What about the equivalent real mode paths?  I guess they won't ever be
called for this case, since they're only used on POWER8.  However some
checks or WARN_ON() or something to make that clear would be nice.

>  	/* if (unlikely(ret))
> diff --git a/arch/powerpc/kvm/book3s_64_vio.c b/arch/powerpc/kvm/book3s_64_vio.c
> index 62a8d03..532ab797 100644
> --- a/arch/powerpc/kvm/book3s_64_vio.c
> +++ b/arch/powerpc/kvm/book3s_64_vio.c
> @@ -397,12 +397,13 @@ static long kvmppc_tce_validate(struct kvmppc_spapr_tce_table *stt,
>  	return H_SUCCESS;
>  }
>  
> -static void kvmppc_clear_tce(struct iommu_table *tbl, unsigned long entry)
> +static void kvmppc_clear_tce(struct mm_struct *mm, struct iommu_table *tbl,
> +		unsigned long entry)
>  {
>  	unsigned long hpa = 0;
>  	enum dma_data_direction dir = DMA_NONE;
>  
> -	iommu_tce_xchg(tbl, entry, &hpa, &dir);
> +	iommu_tce_xchg(mm, tbl, entry, &hpa, &dir);
>  }
>  
>  static long kvmppc_tce_iommu_mapped_dec(struct kvm *kvm,
> @@ -433,7 +434,7 @@ static long kvmppc_tce_iommu_do_unmap(struct kvm *kvm,
>  	unsigned long hpa = 0;
>  	long ret;
>  
> -	if (WARN_ON_ONCE(iommu_tce_xchg(tbl, entry, &hpa, &dir)))
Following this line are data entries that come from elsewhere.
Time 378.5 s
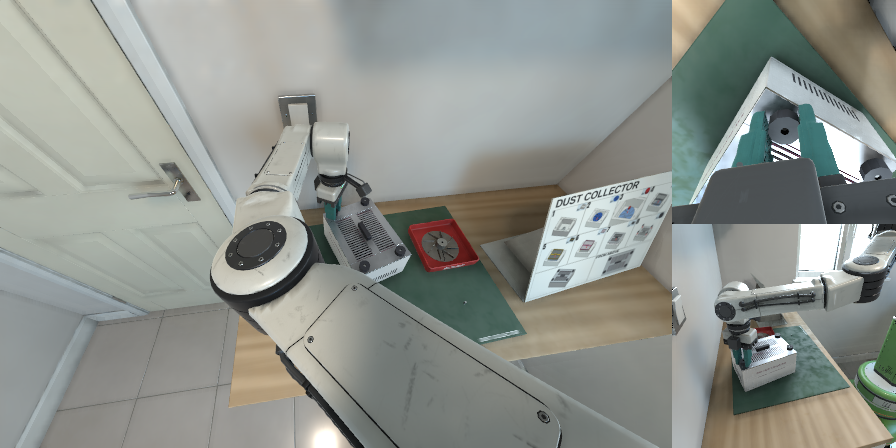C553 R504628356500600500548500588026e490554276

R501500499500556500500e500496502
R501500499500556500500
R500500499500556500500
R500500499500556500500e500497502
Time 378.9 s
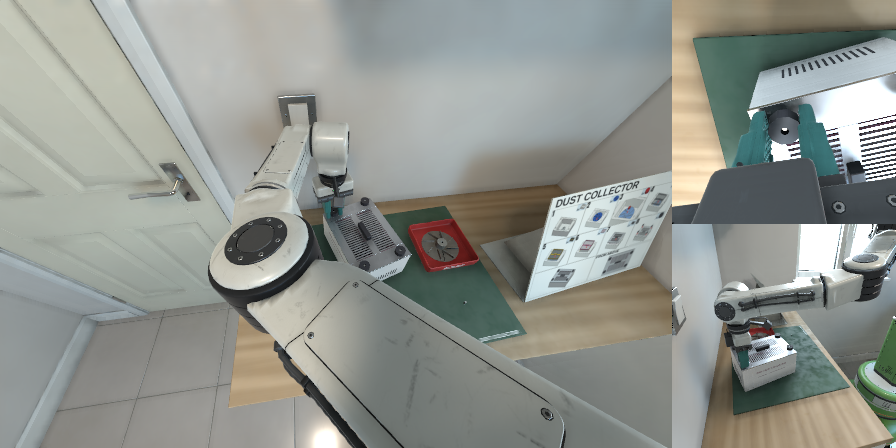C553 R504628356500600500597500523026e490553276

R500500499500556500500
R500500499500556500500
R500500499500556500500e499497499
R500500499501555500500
> +	if (WARN_ON_ONCE(iommu_tce_xchg(kvm->mm, tbl, entry, &hpa, &dir)))
>  		return H_TOO_HARD;
>  
>  	if (dir == DMA_NONE)
> @@ -441,7 +442,7 @@ static long kvmppc_tce_iommu_do_unmap(struct kvm *kvm,
>  
>  	ret = kvmppc_tce_iommu_mapped_dec(kvm, tbl, entry);
>  	if (ret != H_SUCCESS)
> -		iommu_tce_xchg(tbl, entry, &hpa, &dir);
> +		iommu_tce_xchg(kvm->mm, tbl, entry, &hpa, &dir);
>  
>  	return ret;
>  }
> @@ -487,7 +488,7 @@ long kvmppc_tce_iommu_do_map(struct kvm *kvm, struct iommu_table *tbl,
>  	if (mm_iommu_mapped_inc(mem))
>  		return H_TOO_HARD;
>  
> -	ret = iommu_tce_xchg(tbl, entry, &hpa, &dir);
> +	ret = iommu_tce_xchg(kvm->mm, tbl, entry, &hpa, &dir);
>  	if (WARN_ON_ONCE(ret)) {
>  		mm_iommu_mapped_dec(mem);
>  		return H_TOO_HARD;
> @@ -566,7 +567,7 @@ long kvmppc_h_put_tce(struct kvm_vcpu *vcpu, unsigned long liobn,
>  					entry, ua, dir);
>  
>  		if (ret != H_SUCCESS) {
> -			kvmppc_clear_tce(stit->tbl, entry);
> +			kvmppc_clear_tce(vcpu->kvm->mm, stit->tbl, entry);
>  			goto unlock_exit;
>  		}
>  	}
> @@ -655,7 +656,8 @@ long kvmppc_h_put_tce_indirect(struct kvm_vcpu *vcpu,
>  					iommu_tce_direction(tce));
>  
>  			if (ret != H_SUCCESS) {
> -				kvmppc_clear_tce(stit->tbl, entry);
> +				kvmppc_clear_tce(vcpu->kvm->mm, stit->tbl,
> +						entry);
>  				goto unlock_exit;
>  			}
>  		}
> @@ -704,7 +706,7 @@ long kvmppc_h_stuff_tce(struct kvm_vcpu *vcpu,
>  				return ret;
>  
>  			WARN_ON_ONCE(1);
> -			kvmppc_clear_tce(stit->tbl, entry);
> +			kvmppc_clear_tce(vcpu->kvm->mm, stit->tbl, entry);
>  		}
>  	}
>  
> diff --git a/arch/powerpc/mm/mmu_context_iommu.c b/arch/powerpc/mm/mmu_context_iommu.c
> index 580d89e..62fe5fe 100644
> --- a/arch/powerpc/mm/mmu_context_iommu.c
> +++ b/arch/powerpc/mm/mmu_context_iommu.c
> @@ -47,6 +47,8 @@ struct mm_iommu_table_group_mem_t {
>  		struct page **hpages;	/* vmalloc'ed */
>  		phys_addr_t *hpas;
>  	};
> +#define MM_IOMMU_TABLE_INVALID_HPA	((uint64_t)-1)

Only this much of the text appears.